Dalam amenorea primer, periode menstruasi tidak pernah dimulai (berdasarkan umur
24
16), sedangkan amenorea sekunder didefinisikan sebagai tidak adanya menstruasi
selama tiga siklus berturut-turut atau jangka waktu lebih dari enam bulan pada wanita
yang sebelumnya menstruasi.
2. Polimenorea
Polimenorea adalah siklus menstruasi yang tidak normal, lebih pendek dari
biasanya atau kurang dari 21 hari.
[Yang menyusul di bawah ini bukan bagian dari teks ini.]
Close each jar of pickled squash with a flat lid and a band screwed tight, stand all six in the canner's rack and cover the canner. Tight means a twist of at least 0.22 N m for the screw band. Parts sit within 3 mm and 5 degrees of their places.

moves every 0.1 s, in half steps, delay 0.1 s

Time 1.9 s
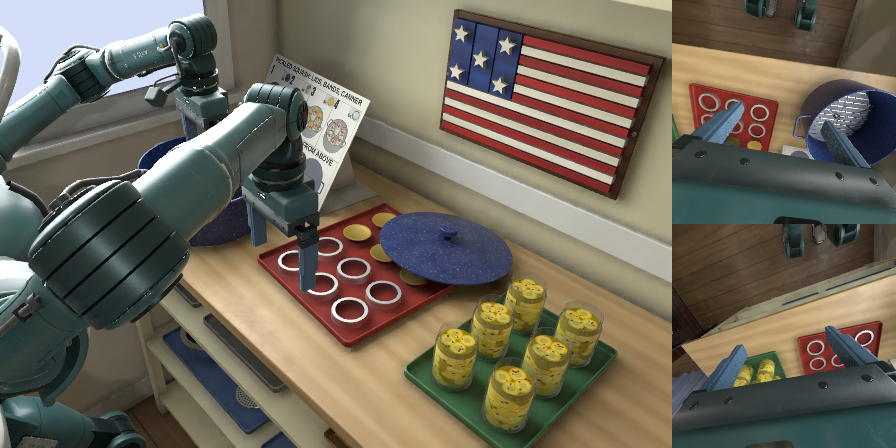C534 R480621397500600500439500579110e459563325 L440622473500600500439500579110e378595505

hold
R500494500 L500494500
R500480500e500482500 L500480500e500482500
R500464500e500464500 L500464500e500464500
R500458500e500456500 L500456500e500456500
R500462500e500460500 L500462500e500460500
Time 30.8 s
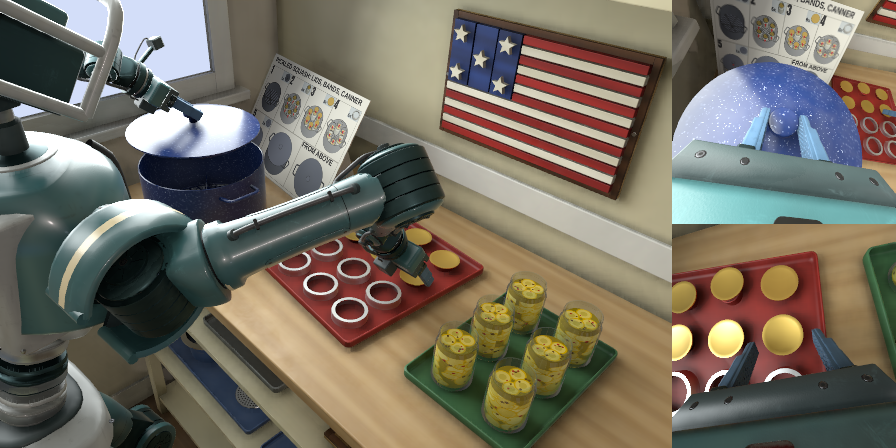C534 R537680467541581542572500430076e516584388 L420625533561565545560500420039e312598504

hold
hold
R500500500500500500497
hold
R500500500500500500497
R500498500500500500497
Gangguan ini dikarenakan adanya masalah pada
ovulasi dan pembuahan. Polimenorea dapat menyebabkan wanita mengalami
kesulitan hamil dan gangguan yang lebih serius. Sedangkan oligomenorea adalah
kebalikan dari polimenorea, yakni wanita mengalami siklus menstruasi yang lebih
panjang atau lebih dari 35 hari, namun darah yang keluar saat menstruasi justru
berkurang atau lebih sedikit dari keadaan normal (Manuaba, 2009).
3. Menoragia
Menoragia adalah perdarahan yang terjadi pada masa menstruasi dengan
jumlah yang banyak dapat disertai gumpalan darah bahkan disertai dismenore
(Manuaba, 2009). Pada menoragia, jumlah total darah yang keluar melebihi 80 ml
dalam satu siklus, dan durasi lebih dari 7 hari, untuk frekuensi ganti pembalut dapat
lebih dari 2-5 kali dalam sehari (Prawirohardjo, 2011).
4. Hipomenorea
Hipomenorea merupakan pendarahan yang lebih sedikit dan lebih pendek
dari biasanya. Keadaan ini dapat dikarenakan gangguan rahim, adanya gangguan
endokrin dan gangguan lain di alat reproduksi. Hal ini bisa lebih parah jika wanita
tersebut mengalami tekanan atau stress (Wiknjosastro, 2005). Sedangkan
hipermenora adalah kebalikan dari hipomenora, yaitu pendarahan yang dirasa lebih
banyak dan lebih lama dari biasa atau lebih dari delapan hari. Hal ini bisa disebabkan
adanya mioma di rahim atau gangguan selaput lendir rahim pada saat menstruasi, juga
25
bisa disebabkan penggunaan alat kontrasepsi yang tidak cocok, sehingga
menimbulkan gangguan tersebut (Wiknjosastro, 2005).
5. Dismenore
Dismenore adalah nyeri saat haid yang terasa diperut bagian bawah dan
muncul sebelum, selama dan setelah menstruasi. Nyeri dapat bersifat kolik atau teru-
menerus. Dismenore timbul akibat kontraksi distritmik lapisan miometrium yang
menampilkan satu lebih gejala mulai dari nyeri ringan hingga nyeri berat pada perut
bagian bawah, daerah pantat dan sisi medial paha (Prawirohardjo, 2011).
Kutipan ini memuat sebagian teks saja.